Abrasion of the ILM with a diamond-dusted membrane scraper at the time of vitrectomy achieves high rates of MH closure. This technique avoids complete removal of the retinal ILM basement membrane and subjacent tissues and appears to provide MH closure rates similar to those of traditional ILM peeling.
内界膜(ILM)磨损是成功修复全层黄斑裂孔(MH)的另一种手术技术。
研究 ILM 磨损作为 MH 修复替代方法的效果。
设计、设置和参与者:回顾性连续病例系列,来自 2006 年 1 月至 2008 年 12 月。
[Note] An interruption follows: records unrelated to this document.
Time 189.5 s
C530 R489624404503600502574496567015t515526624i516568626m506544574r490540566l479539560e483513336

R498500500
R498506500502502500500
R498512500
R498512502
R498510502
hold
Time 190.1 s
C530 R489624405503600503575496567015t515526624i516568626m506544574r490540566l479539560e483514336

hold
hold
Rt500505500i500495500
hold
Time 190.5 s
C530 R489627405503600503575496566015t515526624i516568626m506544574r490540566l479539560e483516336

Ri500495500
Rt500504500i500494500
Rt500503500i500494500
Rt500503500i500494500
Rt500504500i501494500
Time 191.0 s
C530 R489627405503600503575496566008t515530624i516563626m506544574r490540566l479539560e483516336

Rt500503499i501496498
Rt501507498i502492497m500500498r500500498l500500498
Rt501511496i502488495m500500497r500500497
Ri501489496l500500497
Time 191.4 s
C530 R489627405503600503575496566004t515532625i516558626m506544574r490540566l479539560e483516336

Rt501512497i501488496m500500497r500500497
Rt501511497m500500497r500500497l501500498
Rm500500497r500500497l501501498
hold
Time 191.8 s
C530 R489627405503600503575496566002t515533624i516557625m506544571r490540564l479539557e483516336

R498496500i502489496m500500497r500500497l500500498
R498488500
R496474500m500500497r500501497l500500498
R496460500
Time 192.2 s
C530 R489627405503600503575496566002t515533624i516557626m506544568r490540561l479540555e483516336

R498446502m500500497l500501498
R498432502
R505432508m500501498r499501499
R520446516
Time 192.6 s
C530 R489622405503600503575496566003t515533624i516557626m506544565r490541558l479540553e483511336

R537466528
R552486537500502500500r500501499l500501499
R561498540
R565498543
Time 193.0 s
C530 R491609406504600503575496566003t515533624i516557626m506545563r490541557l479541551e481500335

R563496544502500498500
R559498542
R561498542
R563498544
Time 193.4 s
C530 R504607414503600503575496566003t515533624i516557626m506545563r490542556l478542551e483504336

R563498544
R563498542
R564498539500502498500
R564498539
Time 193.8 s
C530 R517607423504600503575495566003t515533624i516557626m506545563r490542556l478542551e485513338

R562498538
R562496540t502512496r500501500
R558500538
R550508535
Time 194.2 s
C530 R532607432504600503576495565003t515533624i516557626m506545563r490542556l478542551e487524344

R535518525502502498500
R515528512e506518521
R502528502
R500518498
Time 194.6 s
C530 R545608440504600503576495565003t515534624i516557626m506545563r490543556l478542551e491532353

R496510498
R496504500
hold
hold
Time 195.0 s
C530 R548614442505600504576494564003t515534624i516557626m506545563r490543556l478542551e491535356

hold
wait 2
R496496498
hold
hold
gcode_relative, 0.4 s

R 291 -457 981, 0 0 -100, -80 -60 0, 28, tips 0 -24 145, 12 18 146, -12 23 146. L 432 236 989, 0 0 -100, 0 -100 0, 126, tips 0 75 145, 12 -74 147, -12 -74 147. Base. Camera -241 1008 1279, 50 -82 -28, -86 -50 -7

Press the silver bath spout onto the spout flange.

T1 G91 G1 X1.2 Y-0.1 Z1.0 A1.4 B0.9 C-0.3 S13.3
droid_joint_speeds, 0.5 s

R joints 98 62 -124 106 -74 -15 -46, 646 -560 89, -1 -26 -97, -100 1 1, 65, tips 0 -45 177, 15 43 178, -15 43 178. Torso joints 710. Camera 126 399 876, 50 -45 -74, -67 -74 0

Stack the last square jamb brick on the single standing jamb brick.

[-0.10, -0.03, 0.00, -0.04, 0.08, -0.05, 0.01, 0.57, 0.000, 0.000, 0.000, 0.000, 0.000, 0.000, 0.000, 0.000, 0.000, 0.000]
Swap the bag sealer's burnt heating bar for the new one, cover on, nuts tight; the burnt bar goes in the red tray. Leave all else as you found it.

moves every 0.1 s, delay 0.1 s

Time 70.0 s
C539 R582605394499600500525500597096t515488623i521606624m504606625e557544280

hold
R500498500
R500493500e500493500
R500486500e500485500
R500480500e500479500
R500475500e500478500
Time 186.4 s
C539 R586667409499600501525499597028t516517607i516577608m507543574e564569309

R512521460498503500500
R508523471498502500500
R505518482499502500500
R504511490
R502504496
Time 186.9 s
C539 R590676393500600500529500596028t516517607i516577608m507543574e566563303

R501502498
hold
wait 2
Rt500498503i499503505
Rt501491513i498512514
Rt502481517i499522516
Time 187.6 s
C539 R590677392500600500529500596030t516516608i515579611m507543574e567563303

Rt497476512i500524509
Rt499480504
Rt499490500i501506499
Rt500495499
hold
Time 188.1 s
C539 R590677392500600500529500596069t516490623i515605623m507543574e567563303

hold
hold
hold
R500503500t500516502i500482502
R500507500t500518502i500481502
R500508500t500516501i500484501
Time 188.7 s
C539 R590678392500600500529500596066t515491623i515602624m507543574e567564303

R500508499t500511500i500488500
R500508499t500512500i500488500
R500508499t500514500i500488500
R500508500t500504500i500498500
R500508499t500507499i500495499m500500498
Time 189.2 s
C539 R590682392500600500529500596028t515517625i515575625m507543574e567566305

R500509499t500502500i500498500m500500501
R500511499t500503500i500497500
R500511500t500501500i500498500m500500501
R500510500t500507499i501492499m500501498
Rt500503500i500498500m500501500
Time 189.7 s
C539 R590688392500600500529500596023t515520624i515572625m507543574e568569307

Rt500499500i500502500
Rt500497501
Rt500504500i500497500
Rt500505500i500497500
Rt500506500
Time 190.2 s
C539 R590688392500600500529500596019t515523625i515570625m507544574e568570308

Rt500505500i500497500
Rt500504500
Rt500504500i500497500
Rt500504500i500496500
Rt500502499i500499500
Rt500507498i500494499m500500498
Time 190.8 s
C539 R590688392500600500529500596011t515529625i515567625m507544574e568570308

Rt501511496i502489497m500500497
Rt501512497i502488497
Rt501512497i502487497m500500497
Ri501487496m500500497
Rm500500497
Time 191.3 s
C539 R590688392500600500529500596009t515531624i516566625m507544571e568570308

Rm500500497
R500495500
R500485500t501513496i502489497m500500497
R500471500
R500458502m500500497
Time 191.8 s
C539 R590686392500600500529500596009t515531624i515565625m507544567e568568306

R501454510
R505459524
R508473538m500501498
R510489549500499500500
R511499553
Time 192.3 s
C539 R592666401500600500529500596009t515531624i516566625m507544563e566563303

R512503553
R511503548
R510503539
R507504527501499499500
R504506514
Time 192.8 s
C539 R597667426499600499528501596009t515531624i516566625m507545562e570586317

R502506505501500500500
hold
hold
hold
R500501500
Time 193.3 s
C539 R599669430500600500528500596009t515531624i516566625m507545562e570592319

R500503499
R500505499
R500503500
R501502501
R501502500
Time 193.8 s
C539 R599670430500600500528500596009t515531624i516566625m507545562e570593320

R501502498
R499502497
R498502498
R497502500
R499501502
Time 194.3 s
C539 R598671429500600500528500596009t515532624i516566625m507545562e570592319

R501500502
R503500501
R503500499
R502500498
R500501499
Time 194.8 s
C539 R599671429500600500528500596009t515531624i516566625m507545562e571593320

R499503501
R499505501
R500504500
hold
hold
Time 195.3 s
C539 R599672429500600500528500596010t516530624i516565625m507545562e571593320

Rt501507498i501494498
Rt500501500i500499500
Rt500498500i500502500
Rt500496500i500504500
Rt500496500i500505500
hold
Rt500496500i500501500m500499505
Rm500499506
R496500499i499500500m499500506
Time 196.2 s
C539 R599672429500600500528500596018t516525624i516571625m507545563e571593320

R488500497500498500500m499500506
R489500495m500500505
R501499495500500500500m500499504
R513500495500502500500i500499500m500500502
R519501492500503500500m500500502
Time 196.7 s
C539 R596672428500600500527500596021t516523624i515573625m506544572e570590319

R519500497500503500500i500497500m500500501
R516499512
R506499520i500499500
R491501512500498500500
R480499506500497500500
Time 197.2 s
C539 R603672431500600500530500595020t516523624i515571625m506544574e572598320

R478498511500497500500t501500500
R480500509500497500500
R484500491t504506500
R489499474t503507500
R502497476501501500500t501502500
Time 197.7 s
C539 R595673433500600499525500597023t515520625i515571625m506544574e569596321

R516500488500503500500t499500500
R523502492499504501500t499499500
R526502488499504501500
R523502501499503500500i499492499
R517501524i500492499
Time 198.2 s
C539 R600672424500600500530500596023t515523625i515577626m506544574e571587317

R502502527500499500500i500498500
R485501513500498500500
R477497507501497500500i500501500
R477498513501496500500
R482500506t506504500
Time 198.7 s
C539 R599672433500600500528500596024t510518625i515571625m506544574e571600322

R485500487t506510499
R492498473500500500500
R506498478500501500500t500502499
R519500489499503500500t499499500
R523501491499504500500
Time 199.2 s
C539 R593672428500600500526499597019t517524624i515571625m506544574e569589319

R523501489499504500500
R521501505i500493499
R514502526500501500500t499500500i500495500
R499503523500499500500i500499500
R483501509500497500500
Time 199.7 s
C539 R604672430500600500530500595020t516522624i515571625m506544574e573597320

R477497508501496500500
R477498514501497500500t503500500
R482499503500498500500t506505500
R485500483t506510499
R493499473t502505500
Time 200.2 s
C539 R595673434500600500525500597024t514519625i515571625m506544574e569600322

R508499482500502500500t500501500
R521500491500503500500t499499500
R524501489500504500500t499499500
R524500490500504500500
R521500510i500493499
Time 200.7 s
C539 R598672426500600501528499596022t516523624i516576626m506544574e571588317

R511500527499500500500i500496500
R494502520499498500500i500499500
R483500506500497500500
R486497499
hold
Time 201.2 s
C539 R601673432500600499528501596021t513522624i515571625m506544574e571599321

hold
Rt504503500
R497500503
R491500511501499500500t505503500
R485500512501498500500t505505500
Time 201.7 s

对所有接受玻璃体切割术中 ILM 磨损的患者的人口统计学数据和术前、术中及术后检查记录进行回顾性分析,使用钻石粉尘膜刮刀进行 MH 修复。共有 100 只眼睛接受了 ILM 磨损作为传统 ILM 剥离的替代方法。
术后 3 个月 MH 闭合率和视力(VA)结果。
100 只眼中有 94 只(94.0%;95%CI,87.4%-97.8%)通过单次手术实现 MH 闭合。在所有患者中,术前 VA 的中位数为 20/100(范围,20/30 至手动运动;25%四分位数,20/60;和 75%四分位数,20/160),术后 3 个月的 VA 中位数为 20/60(范围,20/20 至手动运动;25%四分位数,20/40;和 75%四分位数,20/100)。在所有 2 期 MH 患者中,38 例中有 30 例(78.9%)至少有 2 行 VA 提高:23 例中有 15 例(65.2%)为未矫正视力,15 例中有 15 例(100%)为矫正视力。38 例 2 期 MH 患者中有 4 例(10.5%)至少有 2 行 VA 下降,均为未矫正视力。在所有 3 期或 4 期 MH 患者中,62 例中有 42 例(67.7%)至少有 2 行 VA 提高,其中 38 例中有 30 例(78.9%)为未矫正视力,24 例中有 22 例(91.7%)为矫正视力。62 例 3 期或 4 期 MH 患者中有 6 例(9.7%)至少有 2 行 VA 下降:4 例为未矫正视力,2 例为矫正视力。总的来说,35.0%(95%CI,25.7%-44.3%)的患者达到 20/40 视力或更好,52.0%(95%CI,42.2%-61.8%)的患者达到 20/50 视力或更好。
玻璃体切割术中用钻石粉尘膜刮刀刮除 ILM 可达到较高的 MH 闭合率。该技术避免了视网膜内界膜基底膜和下方组织的完全去除,似乎提供了与传统 ILM 剥离相似的 MH 闭合率。